It’s funny, we didn’t call him Orion very often, yet he always knew his name. When we got him, we already had Merlin, and for several years it was just the two of them and us — “the dog” and “the puss cat”. He answered to both, Orion & puss cat. Even last night, when the vet said, “Orion”, he turned up and looked at her. Just amazing to me.
I’m so glad I worked from home yesterday, because it was so normal, he was in my lap, head resting on my arm while I worked.
He’d been fading, and had started to become sort of incontinent… just not making it all the way to the litter box. But last night he lost control and went in the bed. I picked him up and put him on the floor, and he did something he’s never done in 16 years… he stayed there, laid down on his side, and laid his head down too. His breathing was very rapid as well, so we knew. And we took him to the vet hospital (24-hours). They were his regular vets there as well, so it was a comfort in that way…

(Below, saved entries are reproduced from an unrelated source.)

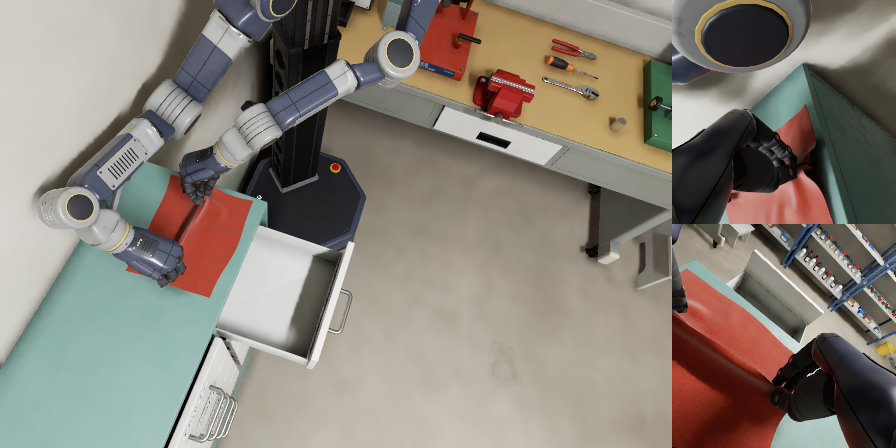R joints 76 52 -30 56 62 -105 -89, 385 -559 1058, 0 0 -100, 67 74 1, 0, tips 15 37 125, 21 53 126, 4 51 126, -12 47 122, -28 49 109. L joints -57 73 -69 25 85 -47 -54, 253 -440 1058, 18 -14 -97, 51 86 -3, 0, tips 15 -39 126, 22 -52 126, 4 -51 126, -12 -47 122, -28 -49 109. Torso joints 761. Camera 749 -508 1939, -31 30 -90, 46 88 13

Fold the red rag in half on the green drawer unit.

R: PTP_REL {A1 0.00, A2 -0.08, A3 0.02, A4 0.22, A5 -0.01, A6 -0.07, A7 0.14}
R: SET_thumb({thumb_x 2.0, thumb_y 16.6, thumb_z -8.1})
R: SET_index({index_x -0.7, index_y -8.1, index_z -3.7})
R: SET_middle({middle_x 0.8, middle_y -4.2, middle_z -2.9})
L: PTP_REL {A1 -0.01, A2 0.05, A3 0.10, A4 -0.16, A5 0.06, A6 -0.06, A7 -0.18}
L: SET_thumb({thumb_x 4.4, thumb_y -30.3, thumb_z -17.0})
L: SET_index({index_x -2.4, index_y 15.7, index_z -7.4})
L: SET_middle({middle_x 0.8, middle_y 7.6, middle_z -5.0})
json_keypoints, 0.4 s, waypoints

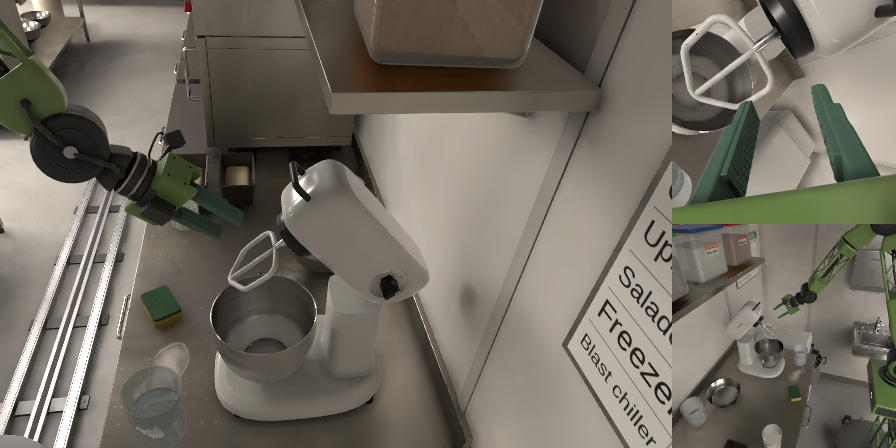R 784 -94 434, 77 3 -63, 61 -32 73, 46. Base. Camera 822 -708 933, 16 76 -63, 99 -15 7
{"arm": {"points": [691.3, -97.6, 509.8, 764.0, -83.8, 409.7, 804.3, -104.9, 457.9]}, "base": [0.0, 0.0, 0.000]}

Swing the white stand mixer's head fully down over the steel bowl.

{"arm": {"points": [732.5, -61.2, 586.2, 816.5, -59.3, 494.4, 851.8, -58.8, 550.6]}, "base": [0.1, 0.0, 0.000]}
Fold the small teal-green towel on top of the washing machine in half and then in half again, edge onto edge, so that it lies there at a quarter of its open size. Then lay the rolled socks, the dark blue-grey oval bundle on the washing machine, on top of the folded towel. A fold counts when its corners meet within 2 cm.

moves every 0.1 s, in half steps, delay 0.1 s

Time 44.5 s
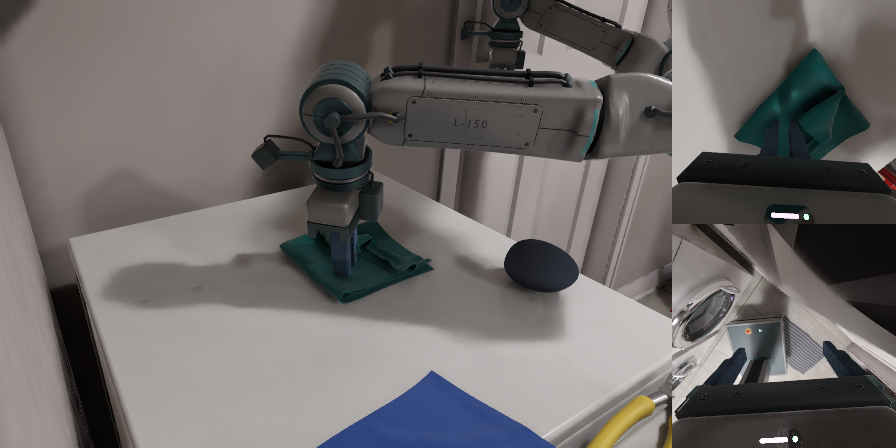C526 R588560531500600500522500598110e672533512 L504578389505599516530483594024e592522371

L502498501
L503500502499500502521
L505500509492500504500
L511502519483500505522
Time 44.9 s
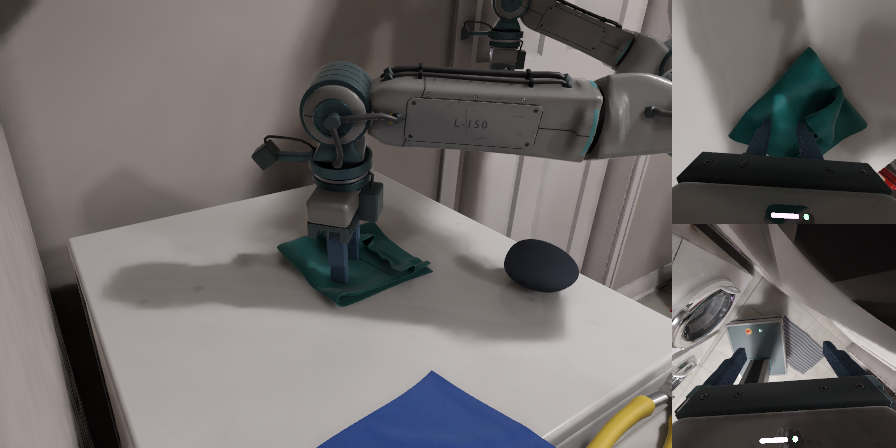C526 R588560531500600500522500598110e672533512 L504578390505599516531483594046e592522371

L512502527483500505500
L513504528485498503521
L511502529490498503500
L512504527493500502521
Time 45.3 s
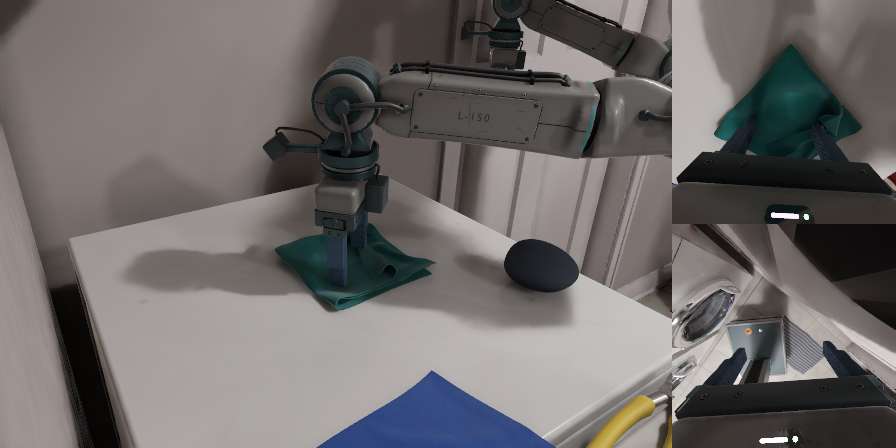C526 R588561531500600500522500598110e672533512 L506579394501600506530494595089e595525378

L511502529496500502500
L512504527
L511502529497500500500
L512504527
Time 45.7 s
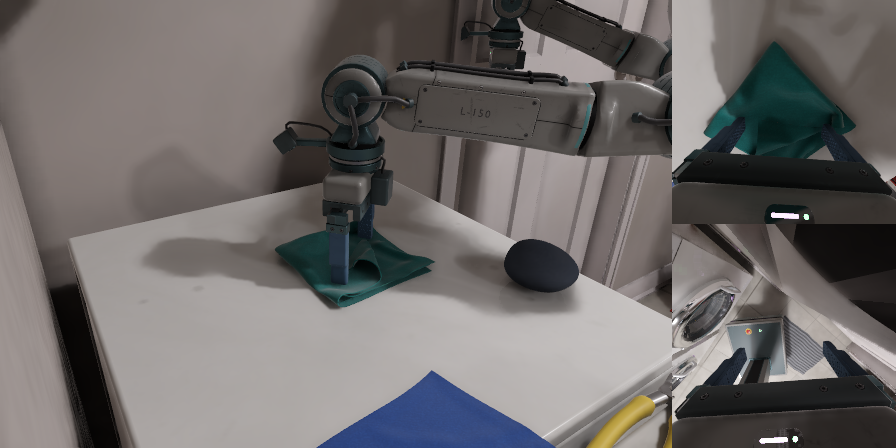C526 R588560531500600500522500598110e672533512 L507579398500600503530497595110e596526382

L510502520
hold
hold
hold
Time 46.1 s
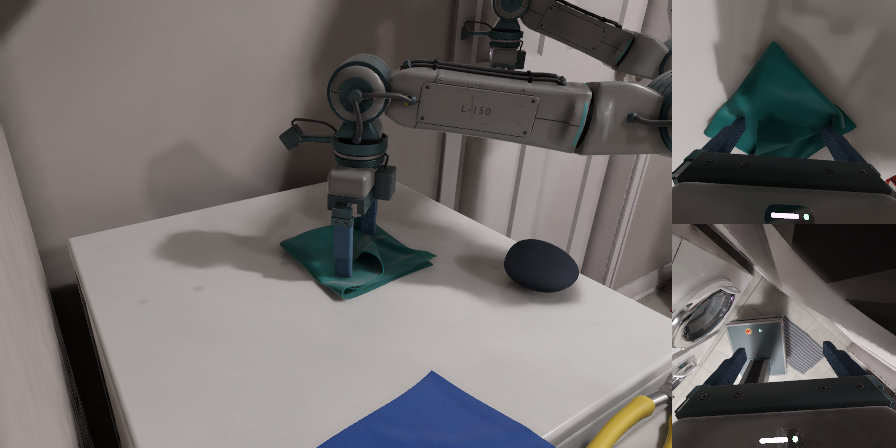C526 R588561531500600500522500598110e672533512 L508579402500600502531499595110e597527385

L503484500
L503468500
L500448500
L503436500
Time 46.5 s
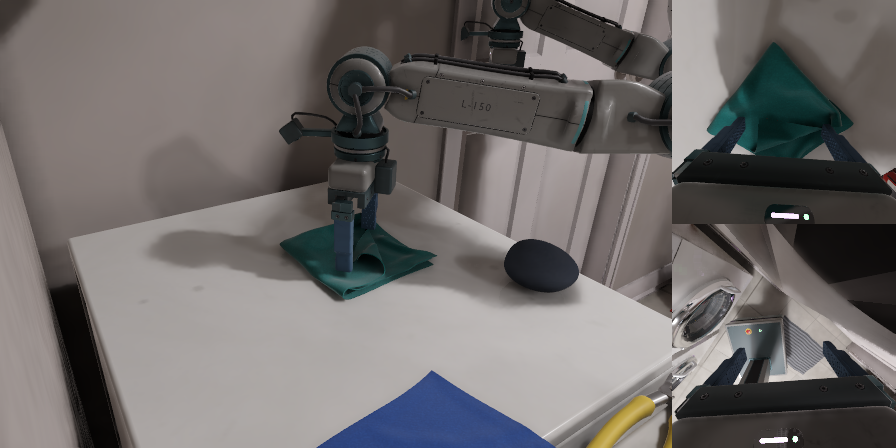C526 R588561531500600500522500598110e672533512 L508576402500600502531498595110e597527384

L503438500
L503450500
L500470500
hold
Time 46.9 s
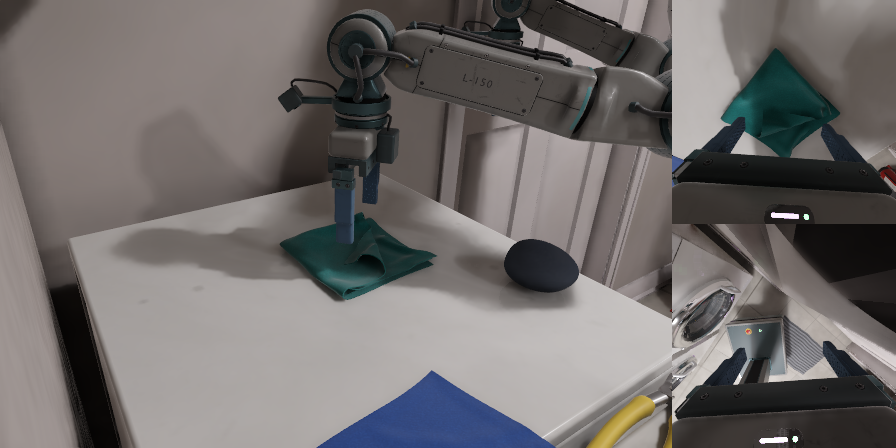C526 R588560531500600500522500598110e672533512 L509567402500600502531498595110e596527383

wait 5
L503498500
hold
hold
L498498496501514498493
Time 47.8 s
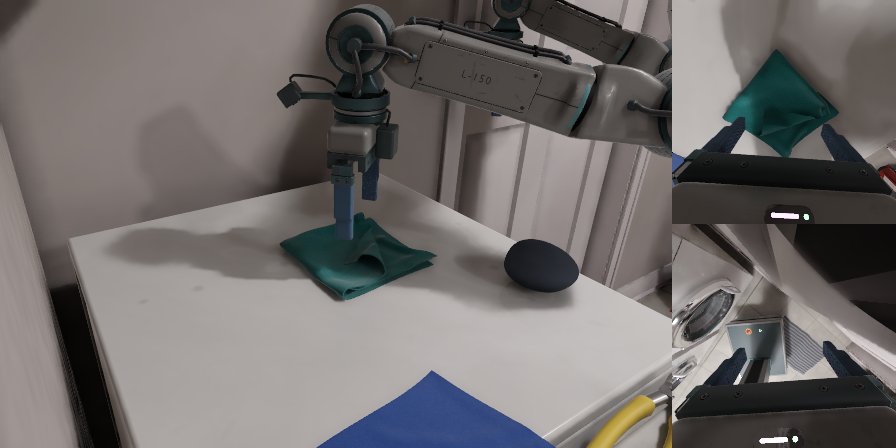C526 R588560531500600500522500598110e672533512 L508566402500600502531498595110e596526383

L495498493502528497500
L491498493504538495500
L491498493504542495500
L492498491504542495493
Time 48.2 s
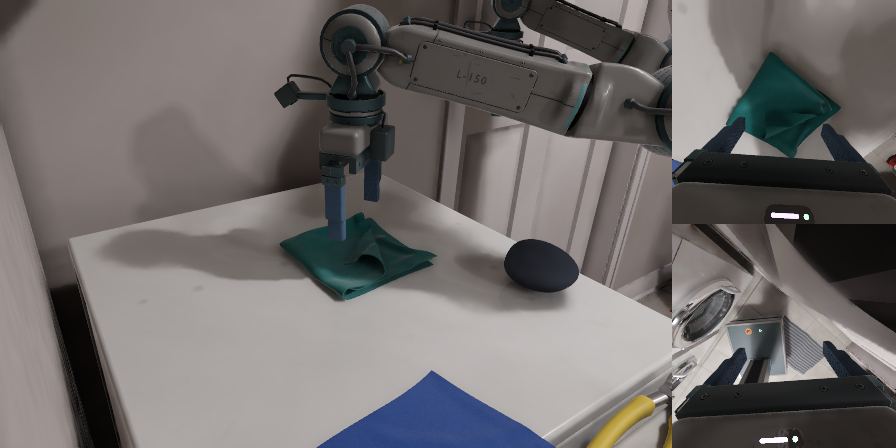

He was gentle always, and loved humans, no matter who visited us, he wanted pets from them… Only exception was when he felt threatened like at the vet’s. Then he would get his Brooklyn feral up. A few months ago, even though he was already sick, it took 4 humans to hold all 6.5 lbs of him so the vet could get blood. Last night, when the vet brought him back after inserting the catheter, she said how good he was.. us: he didn’t fight you? doc: nope, he was easy. <sigh>
He purred for us last night, his really big purr, with coos included, he said goodbye and I feel fortunate in that because I know from my own experiences, it is not always the way.
I was always his human, he was always my familiar. I experienced with him communication on a level I didn’t know existed until I met him.